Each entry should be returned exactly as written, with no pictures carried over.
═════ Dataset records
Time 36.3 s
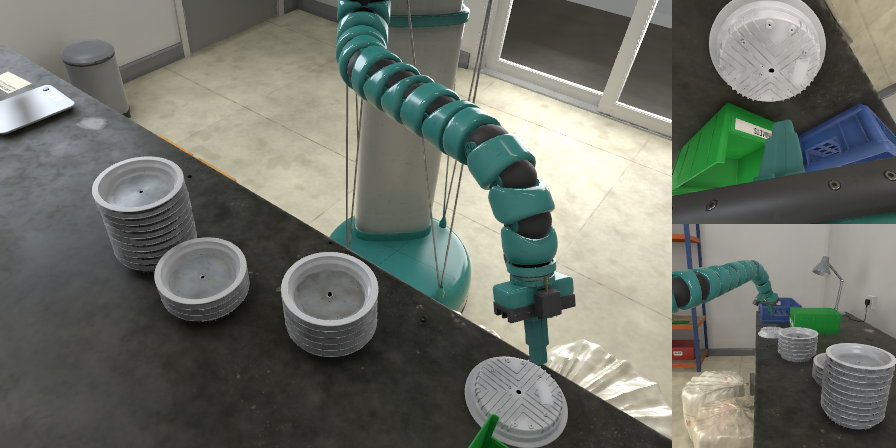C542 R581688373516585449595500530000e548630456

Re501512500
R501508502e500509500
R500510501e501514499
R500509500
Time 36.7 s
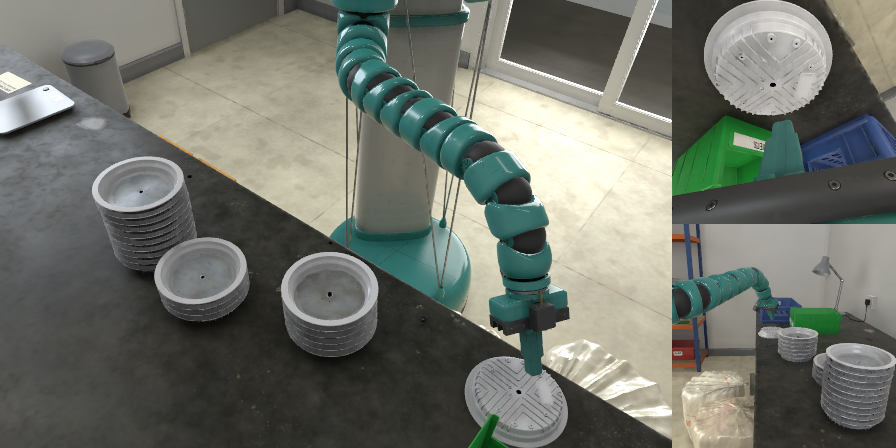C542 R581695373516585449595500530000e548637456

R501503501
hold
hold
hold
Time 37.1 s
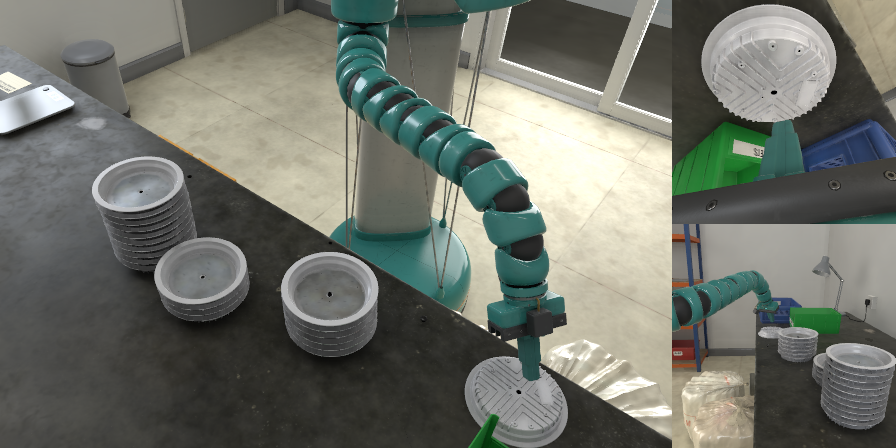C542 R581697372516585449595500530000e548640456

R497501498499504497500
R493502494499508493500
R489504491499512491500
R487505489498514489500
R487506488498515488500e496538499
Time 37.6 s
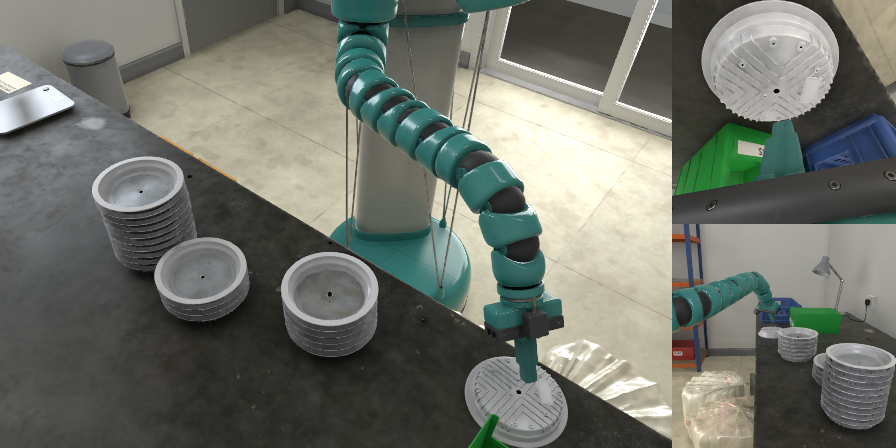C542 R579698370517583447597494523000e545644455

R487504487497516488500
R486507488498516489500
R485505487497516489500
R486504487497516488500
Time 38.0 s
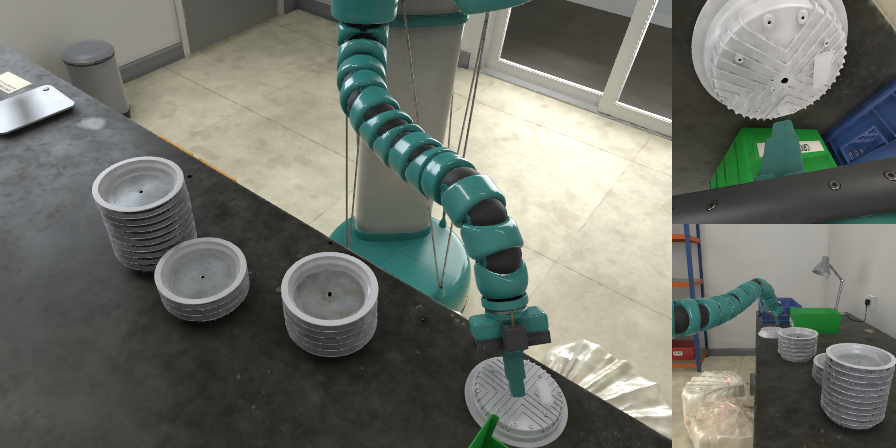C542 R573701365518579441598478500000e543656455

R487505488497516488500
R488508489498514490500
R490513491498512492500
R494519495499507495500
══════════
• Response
Time 36.3 s
C542 R581688373516585449595500530000e548630456

Re501512500
R501508502e500509500
R500510501e501514499
R500509500
Time 36.7 s
C542 R581695373516585449595500530000e548637456

R501503501
hold
hold
hold
Time 37.1 s
C542 R581697372516585449595500530000e548640456

R497501498499504497500
R493502494499508493500
R489504491499512491500
R487505489498514489500
R487506488498515488500e496538499
Time 37.6 s
C542 R579698370517583447597494523000e545644455

R487504487497516488500
R486507488498516489500
R485505487497516489500
R486504487497516488500
Time 38.0 s
C542 R573701365518579441598478500000e543656455

R487505488497516488500
R488508489498514490500
R490513491498512492500
R494519495499507495500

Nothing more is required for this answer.